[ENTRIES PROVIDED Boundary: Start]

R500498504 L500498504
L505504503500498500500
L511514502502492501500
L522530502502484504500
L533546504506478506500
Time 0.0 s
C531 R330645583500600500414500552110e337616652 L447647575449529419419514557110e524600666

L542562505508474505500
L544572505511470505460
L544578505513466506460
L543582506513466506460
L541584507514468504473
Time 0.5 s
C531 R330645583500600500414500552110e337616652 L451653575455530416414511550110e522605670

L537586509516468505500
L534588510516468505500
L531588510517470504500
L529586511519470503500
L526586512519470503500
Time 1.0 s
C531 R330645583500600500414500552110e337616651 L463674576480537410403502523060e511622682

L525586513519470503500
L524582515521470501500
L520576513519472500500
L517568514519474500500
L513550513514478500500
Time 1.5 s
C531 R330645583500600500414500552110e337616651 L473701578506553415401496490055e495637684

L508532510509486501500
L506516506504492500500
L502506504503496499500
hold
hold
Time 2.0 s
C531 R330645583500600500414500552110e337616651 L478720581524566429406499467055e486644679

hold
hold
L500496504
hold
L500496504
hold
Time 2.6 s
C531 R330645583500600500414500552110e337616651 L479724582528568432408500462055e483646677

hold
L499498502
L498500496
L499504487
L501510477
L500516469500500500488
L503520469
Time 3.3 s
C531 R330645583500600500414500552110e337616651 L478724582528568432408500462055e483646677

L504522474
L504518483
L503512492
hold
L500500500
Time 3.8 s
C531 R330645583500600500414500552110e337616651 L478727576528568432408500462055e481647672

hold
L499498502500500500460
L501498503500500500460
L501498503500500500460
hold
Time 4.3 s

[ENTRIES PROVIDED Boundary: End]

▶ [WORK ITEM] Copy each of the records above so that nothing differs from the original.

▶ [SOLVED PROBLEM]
R500498504 L500498504
L505504503500498500500
L511514502502492501500
L522530502502484504500
L533546504506478506500
Time 0.0 s
C531 R330645583500600500414500552110e337616652 L447647575449529419419514557110e524600666

L542562505508474505500
L544572505511470505460
L544578505513466506460
L543582506513466506460
L541584507514468504473
Time 0.5 s
C531 R330645583500600500414500552110e337616652 L451653575455530416414511550110e522605670

L537586509516468505500
L534588510516468505500
L531588510517470504500
L529586511519470503500
L526586512519470503500
Time 1.0 s
C531 R330645583500600500414500552110e337616651 L463674576480537410403502523060e511622682

L525586513519470503500
L524582515521470501500
L520576513519472500500
L517568514519474500500
L513550513514478500500
Time 1.5 s
C531 R330645583500600500414500552110e337616651 L473701578506553415401496490055e495637684

L508532510509486501500
L506516506504492500500
L502506504503496499500
hold
hold
Time 2.0 s
C531 R330645583500600500414500552110e337616651 L478720581524566429406499467055e486644679

hold
hold
L500496504
hold
L500496504
hold
Time 2.6 s
C531 R330645583500600500414500552110e337616651 L479724582528568432408500462055e483646677

hold
L499498502
L498500496
L499504487
L501510477
L500516469500500500488
L503520469
Time 3.3 s
C531 R330645583500600500414500552110e337616651 L478724582528568432408500462055e483646677

L504522474
L504518483
L503512492
hold
L500500500
Time 3.8 s
C531 R330645583500600500414500552110e337616651 L478727576528568432408500462055e481647672

hold
L499498502500500500460
L501498503500500500460
L501498503500500500460
hold
Time 4.3 s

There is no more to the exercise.